Building bridges between compliance and business teams helps to share information and coordinate risk remediation. In almost all situations, good collaboration between business partners and compliance professionals leads to better commercial results by providing a consistent model for organisational activities that meet specific compliance requirements. An effective and collaborative framework with compliance professionals often also enables commercial teams to enter the market faster.

Critical to success is that the compliance team approaches issues from a business perspective and makes recommendations to address compliance issues with an understanding of and interest in the business. A close partnership with the business will help ensure that compliance is not a barrier to operations, and that requirements are tailored to address specific risks to the business and benefit the organisation’s business. This also creates a proactive culture that helps address risks much more quickly, which can lead to lower costs.

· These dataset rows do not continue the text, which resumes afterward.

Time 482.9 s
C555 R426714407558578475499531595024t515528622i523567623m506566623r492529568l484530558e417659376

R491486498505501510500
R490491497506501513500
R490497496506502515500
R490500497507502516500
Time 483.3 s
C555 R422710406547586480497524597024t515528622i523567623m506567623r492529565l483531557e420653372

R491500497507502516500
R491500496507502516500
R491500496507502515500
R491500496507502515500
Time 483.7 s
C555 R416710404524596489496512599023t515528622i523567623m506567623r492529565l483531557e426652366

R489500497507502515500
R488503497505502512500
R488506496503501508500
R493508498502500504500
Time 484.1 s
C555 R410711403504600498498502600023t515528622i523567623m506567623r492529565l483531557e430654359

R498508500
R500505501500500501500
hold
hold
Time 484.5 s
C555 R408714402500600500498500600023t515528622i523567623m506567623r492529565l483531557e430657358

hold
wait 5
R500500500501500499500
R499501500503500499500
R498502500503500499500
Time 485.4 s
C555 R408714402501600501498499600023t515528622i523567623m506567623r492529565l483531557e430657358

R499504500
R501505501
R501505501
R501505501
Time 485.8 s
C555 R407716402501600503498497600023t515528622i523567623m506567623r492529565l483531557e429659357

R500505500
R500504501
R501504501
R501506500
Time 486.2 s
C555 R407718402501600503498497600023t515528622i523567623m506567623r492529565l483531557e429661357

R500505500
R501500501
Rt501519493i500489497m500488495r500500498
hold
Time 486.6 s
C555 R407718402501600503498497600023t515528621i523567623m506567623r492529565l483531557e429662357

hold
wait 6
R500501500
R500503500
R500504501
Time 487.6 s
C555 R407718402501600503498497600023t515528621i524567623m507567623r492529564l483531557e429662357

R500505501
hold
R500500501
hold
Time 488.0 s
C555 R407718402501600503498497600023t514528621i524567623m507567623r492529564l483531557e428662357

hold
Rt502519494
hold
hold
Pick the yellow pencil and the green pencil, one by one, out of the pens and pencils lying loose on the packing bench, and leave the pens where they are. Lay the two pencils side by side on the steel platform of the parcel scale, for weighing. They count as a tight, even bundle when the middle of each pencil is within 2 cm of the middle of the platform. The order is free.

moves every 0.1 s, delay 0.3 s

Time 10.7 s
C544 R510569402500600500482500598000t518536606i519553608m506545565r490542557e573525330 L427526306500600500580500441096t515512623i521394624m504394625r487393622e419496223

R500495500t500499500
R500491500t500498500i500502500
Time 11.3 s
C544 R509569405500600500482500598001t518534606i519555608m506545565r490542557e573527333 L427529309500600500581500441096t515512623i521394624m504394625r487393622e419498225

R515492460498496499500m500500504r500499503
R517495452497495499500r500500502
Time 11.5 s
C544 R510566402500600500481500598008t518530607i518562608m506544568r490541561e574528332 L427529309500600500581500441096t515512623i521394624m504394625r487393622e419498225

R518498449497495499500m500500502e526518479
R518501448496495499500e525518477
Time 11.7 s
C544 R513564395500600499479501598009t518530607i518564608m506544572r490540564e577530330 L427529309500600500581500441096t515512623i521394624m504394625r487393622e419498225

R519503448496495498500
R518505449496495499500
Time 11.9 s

With NordCheck, your company can manage its compliance issues comprehensively.

Compliance professionals should be flexible and contribute to the organisation’s business and strategic priorities. Compliance should be a partner to help ensure success.

NordCheck’s compliance professionals help your company manage its affairs comprehensively. The NordCheck Regulation & Policy Management solution manages the documentation required by standards, among other things, and helps identify regulatory requirements and enforce them by identifying the right control points.

Our solutions are modular, easy to deploy. They apply best practices and apply policies, roles and quality requirements familiar to users. They can be flexibly adapted to your company’s own policies and processes. We are developing our solutions to meet the challenges of the future. We take timely account of future regulation and digitalisation in different compliance areas.

NordCheck patents new inventions and our visionary, innovative approach serves our clients well. Our platform is exceptionally flexible and can be easily extended to meet future regulatory requirements.

Giving business stakeholders a seat at the table with compliance professionals ensures that compliance requirements are integrated into strategic plans.